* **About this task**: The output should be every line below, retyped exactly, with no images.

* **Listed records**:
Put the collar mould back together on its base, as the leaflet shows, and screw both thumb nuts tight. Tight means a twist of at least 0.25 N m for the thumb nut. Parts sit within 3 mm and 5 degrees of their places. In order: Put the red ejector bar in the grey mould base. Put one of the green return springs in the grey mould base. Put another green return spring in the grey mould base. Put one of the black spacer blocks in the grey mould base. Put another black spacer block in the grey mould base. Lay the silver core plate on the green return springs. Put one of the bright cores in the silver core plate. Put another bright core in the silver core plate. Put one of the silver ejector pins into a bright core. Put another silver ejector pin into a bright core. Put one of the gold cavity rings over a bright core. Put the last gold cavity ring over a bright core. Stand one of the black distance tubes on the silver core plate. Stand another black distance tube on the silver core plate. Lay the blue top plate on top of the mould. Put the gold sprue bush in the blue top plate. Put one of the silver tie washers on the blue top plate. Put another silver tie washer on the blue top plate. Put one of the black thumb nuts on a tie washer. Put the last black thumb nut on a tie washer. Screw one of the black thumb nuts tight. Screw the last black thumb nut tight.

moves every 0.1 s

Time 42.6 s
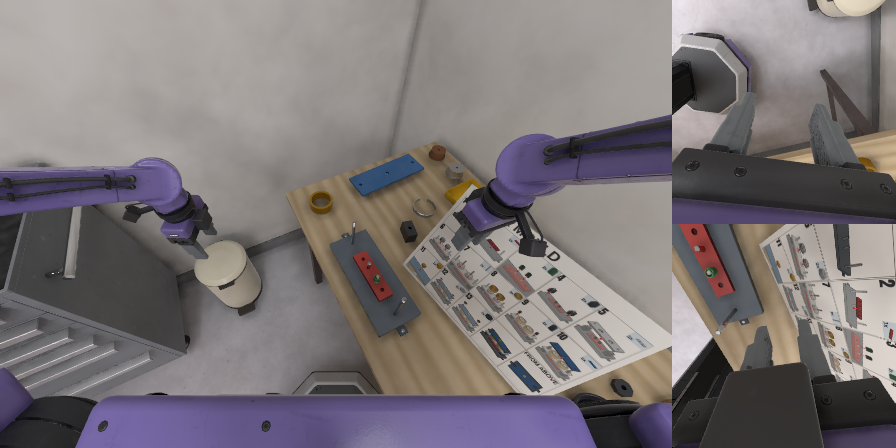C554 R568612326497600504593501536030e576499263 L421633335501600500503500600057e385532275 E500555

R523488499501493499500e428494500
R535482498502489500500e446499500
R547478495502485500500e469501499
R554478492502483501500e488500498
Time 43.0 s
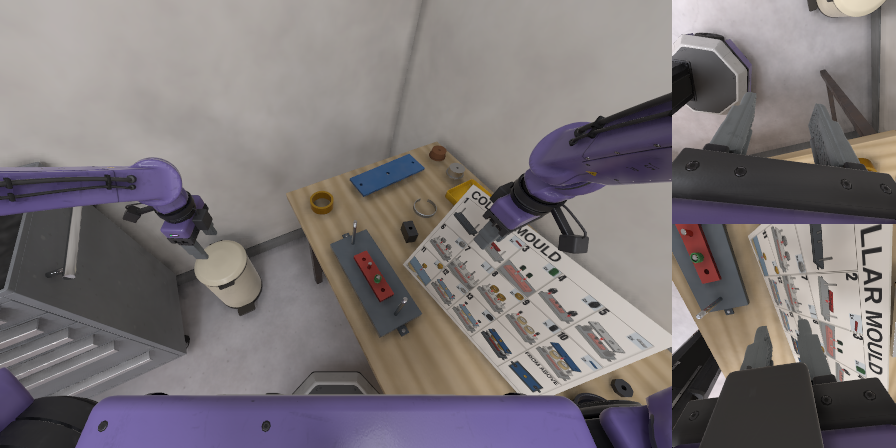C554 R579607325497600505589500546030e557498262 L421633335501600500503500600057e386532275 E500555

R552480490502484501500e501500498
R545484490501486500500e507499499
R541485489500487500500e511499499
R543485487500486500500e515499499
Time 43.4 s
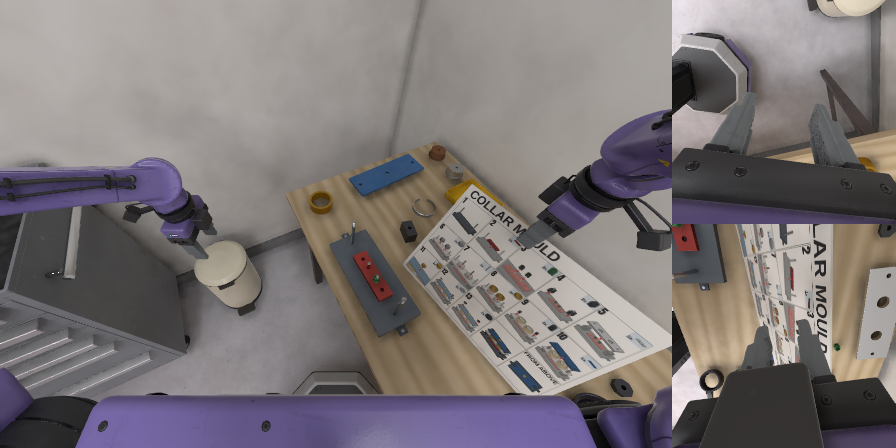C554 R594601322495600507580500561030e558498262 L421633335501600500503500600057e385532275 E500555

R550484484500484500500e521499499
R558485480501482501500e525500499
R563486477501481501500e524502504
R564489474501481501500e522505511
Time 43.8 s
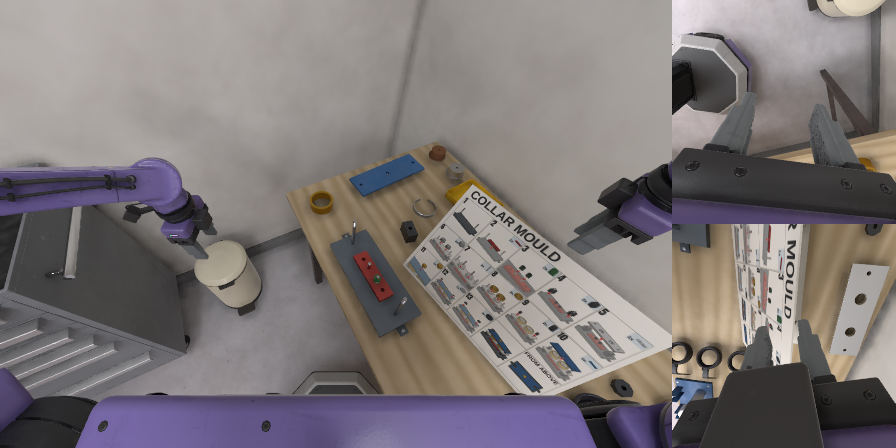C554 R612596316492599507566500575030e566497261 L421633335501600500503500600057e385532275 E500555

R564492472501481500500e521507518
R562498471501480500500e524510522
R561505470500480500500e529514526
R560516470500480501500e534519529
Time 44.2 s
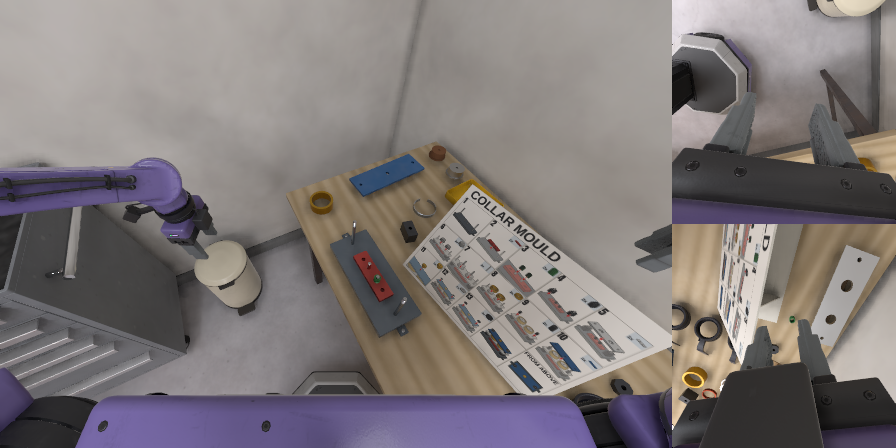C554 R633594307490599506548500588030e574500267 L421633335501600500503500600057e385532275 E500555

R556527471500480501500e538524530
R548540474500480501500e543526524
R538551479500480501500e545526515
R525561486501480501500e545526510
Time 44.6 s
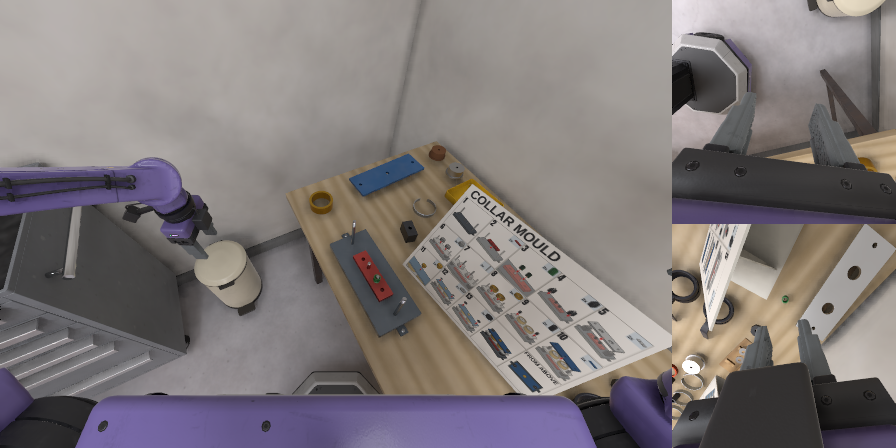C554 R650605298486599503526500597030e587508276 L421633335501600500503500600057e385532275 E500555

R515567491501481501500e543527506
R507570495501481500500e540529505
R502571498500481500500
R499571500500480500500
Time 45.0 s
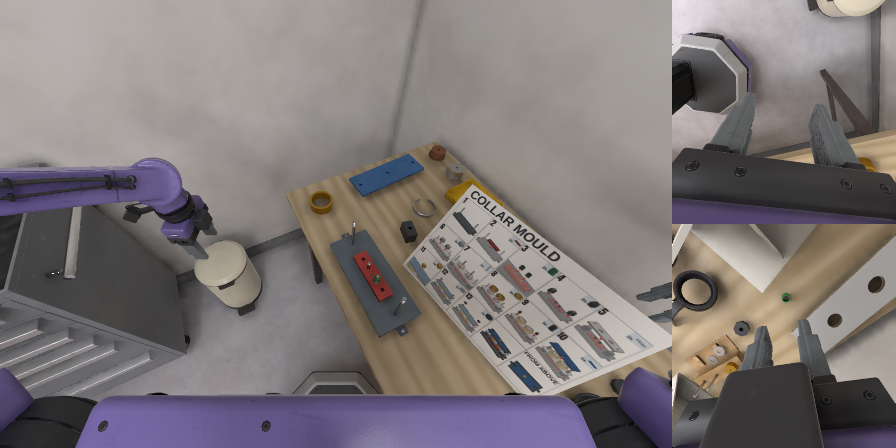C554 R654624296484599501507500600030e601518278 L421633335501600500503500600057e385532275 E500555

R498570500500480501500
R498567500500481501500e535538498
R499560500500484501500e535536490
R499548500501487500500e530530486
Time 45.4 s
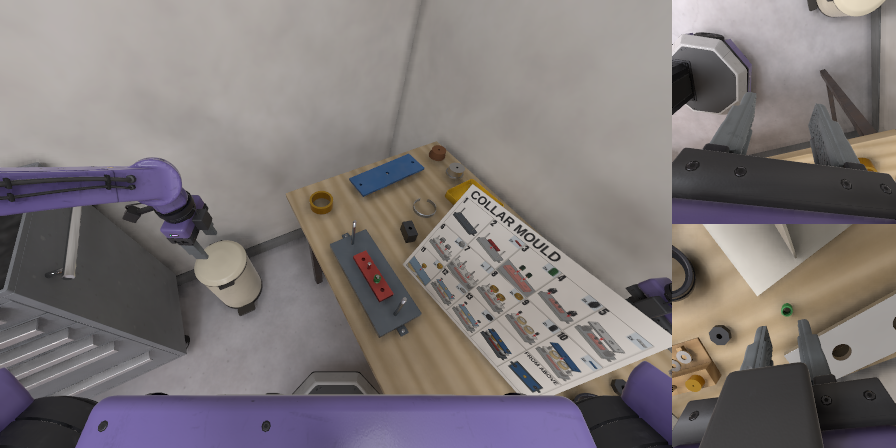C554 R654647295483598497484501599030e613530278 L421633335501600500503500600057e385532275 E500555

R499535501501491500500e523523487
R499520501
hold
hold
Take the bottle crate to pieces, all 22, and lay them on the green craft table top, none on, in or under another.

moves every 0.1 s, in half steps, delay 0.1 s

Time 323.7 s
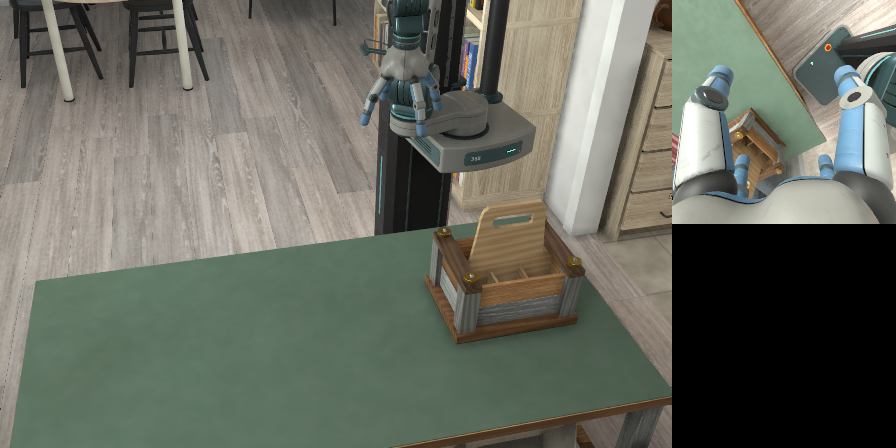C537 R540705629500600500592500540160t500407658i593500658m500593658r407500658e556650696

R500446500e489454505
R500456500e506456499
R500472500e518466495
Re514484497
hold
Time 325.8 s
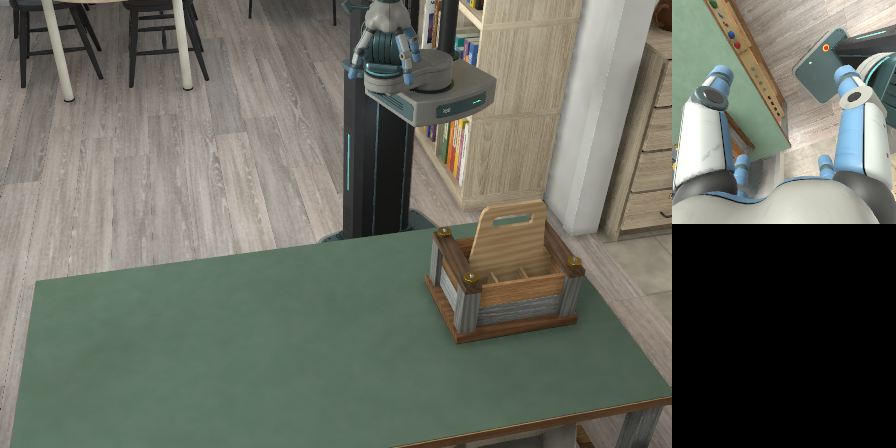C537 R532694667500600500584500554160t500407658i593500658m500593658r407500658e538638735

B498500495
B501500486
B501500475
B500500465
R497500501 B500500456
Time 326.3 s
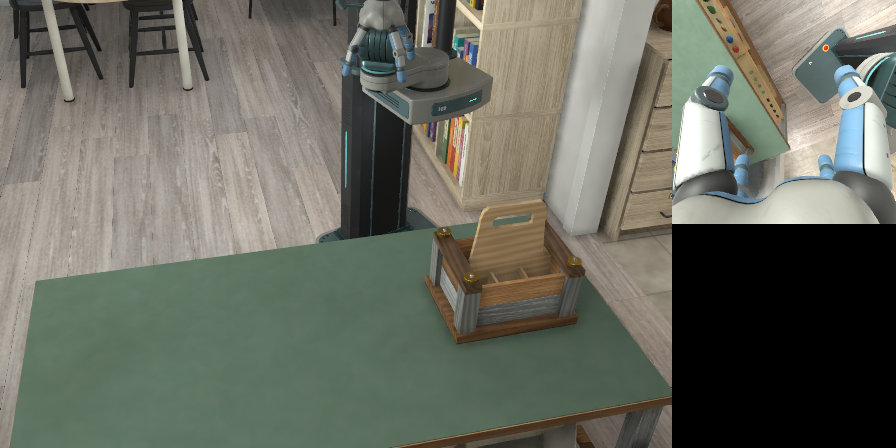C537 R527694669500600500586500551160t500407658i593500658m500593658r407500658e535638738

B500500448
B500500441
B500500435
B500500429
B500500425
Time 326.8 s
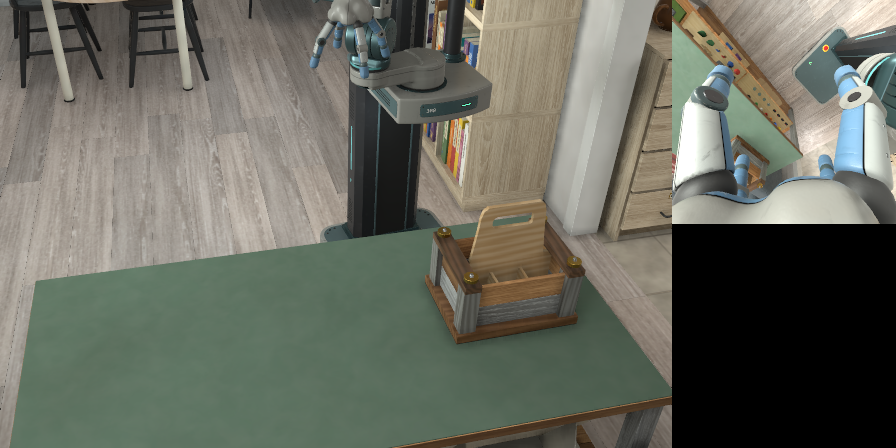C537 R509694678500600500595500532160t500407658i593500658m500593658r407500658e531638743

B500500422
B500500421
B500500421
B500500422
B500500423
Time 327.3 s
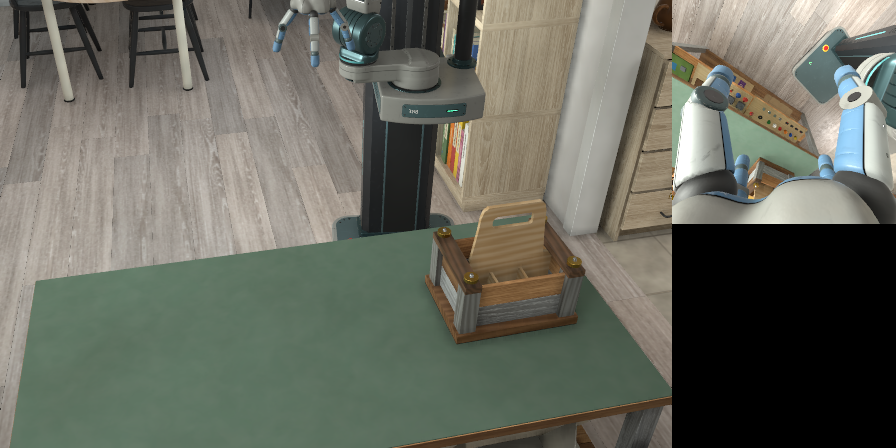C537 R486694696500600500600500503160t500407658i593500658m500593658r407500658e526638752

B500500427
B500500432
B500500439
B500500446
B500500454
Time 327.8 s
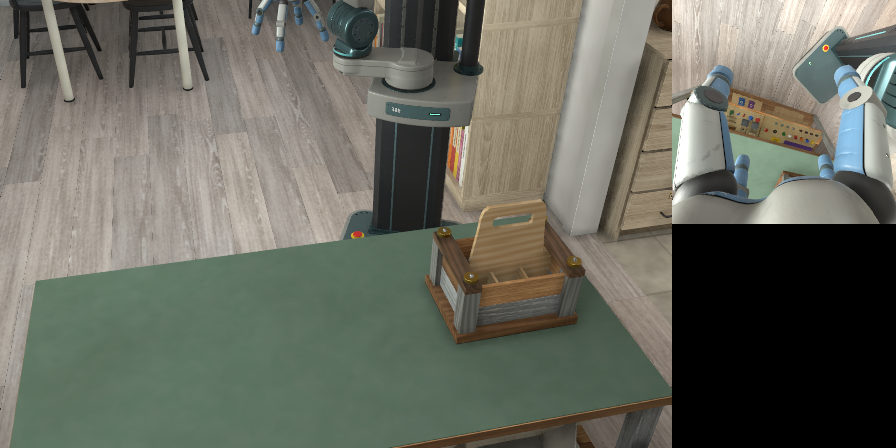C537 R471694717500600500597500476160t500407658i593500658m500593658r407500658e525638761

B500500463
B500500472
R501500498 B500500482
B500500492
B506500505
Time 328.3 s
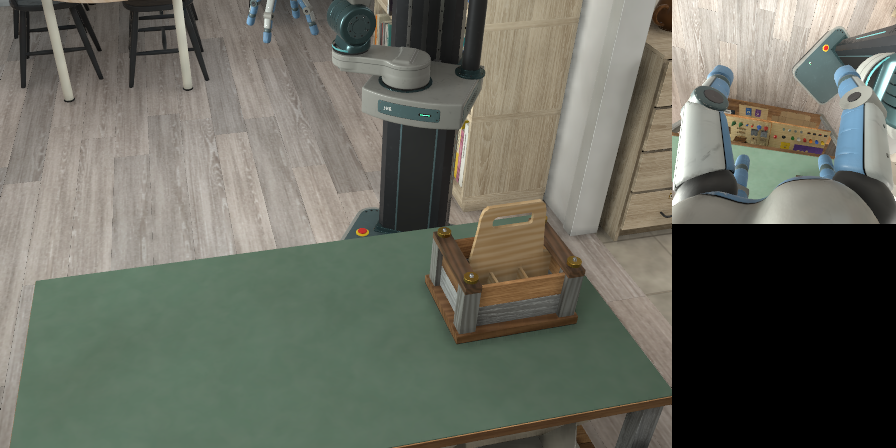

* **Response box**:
Put the collar mould back together on its base, as the leaflet shows, and screw both thumb nuts tight. Tight means a twist of at least 0.25 N m for the thumb nut. Parts sit within 3 mm and 5 degrees of their places. In order: Put the red ejector bar in the grey mould base. Put one of the green return springs in the grey mould base. Put another green return spring in the grey mould base. Put one of the black spacer blocks in the grey mould base. Put another black spacer block in the grey mould base. Lay the silver core plate on the green return springs. Put one of the bright cores in the silver core plate. Put another bright core in the silver core plate. Put one of the silver ejector pins into a bright core. Put another silver ejector pin into a bright core. Put one of the gold cavity rings over a bright core. Put the last gold cavity ring over a bright core. Stand one of the black distance tubes on the silver core plate. Stand another black distance tube on the silver core plate. Lay the blue top plate on top of the mould. Put the gold sprue bush in the blue top plate. Put one of the silver tie washers on the blue top plate. Put another silver tie washer on the blue top plate. Put one of the black thumb nuts on a tie washer. Put the last black thumb nut on a tie washer. Screw one of the black thumb nuts tight. Screw the last black thumb nut tight.

moves every 0.1 s

Time 42.6 s
C554 R568612326497600504593501536030e576499263 L421633335501600500503500600057e385532275 E500555

R523488499501493499500e428494500
R535482498502489500500e446499500
R547478495502485500500e469501499
R554478492502483501500e488500498
Time 43.0 s
C554 R579607325497600505589500546030e557498262 L421633335501600500503500600057e386532275 E500555

R552480490502484501500e501500498
R545484490501486500500e507499499
R541485489500487500500e511499499
R543485487500486500500e515499499
Time 43.4 s
C554 R594601322495600507580500561030e558498262 L421633335501600500503500600057e385532275 E500555

R550484484500484500500e521499499
R558485480501482501500e525500499
R563486477501481501500e524502504
R564489474501481501500e522505511
Time 43.8 s
C554 R612596316492599507566500575030e566497261 L421633335501600500503500600057e385532275 E500555

R564492472501481500500e521507518
R562498471501480500500e524510522
R561505470500480500500e529514526
R560516470500480501500e534519529
Time 44.2 s
C554 R633594307490599506548500588030e574500267 L421633335501600500503500600057e385532275 E500555

R556527471500480501500e538524530
R548540474500480501500e543526524
R538551479500480501500e545526515
R525561486501480501500e545526510
Time 44.6 s
C554 R650605298486599503526500597030e587508276 L421633335501600500503500600057e385532275 E500555

R515567491501481501500e543527506
R507570495501481500500e540529505
R502571498500481500500
R499571500500480500500
Time 45.0 s
C554 R654624296484599501507500600030e601518278 L421633335501600500503500600057e385532275 E500555

R498570500500480501500
R498567500500481501500e535538498
R499560500500484501500e535536490
R499548500501487500500e530530486
Time 45.4 s
C554 R654647295483598497484501599030e613530278 L421633335501600500503500600057e385532275 E500555

R499535501501491500500e523523487
R499520501
hold
hold
Take the bottle crate to pieces, all 22, and lay them on the green craft table top, none on, in or under another.

moves every 0.1 s, in half steps, delay 0.1 s

Time 323.7 s
C537 R540705629500600500592500540160t500407658i593500658m500593658r407500658e556650696

R500446500e489454505
R500456500e506456499
R500472500e518466495
Re514484497
hold
Time 325.8 s
C537 R532694667500600500584500554160t500407658i593500658m500593658r407500658e538638735

B498500495
B501500486
B501500475
B500500465
R497500501 B500500456
Time 326.3 s
C537 R527694669500600500586500551160t500407658i593500658m500593658r407500658e535638738

B500500448
B500500441
B500500435
B500500429
B500500425
Time 326.8 s
C537 R509694678500600500595500532160t500407658i593500658m500593658r407500658e531638743

B500500422
B500500421
B500500421
B500500422
B500500423
Time 327.3 s
C537 R486694696500600500600500503160t500407658i593500658m500593658r407500658e526638752

B500500427
B500500432
B500500439
B500500446
B500500454
Time 327.8 s
C537 R471694717500600500597500476160t500407658i593500658m500593658r407500658e525638761

B500500463
B500500472
R501500498 B500500482
B500500492
B506500505
Time 328.3 s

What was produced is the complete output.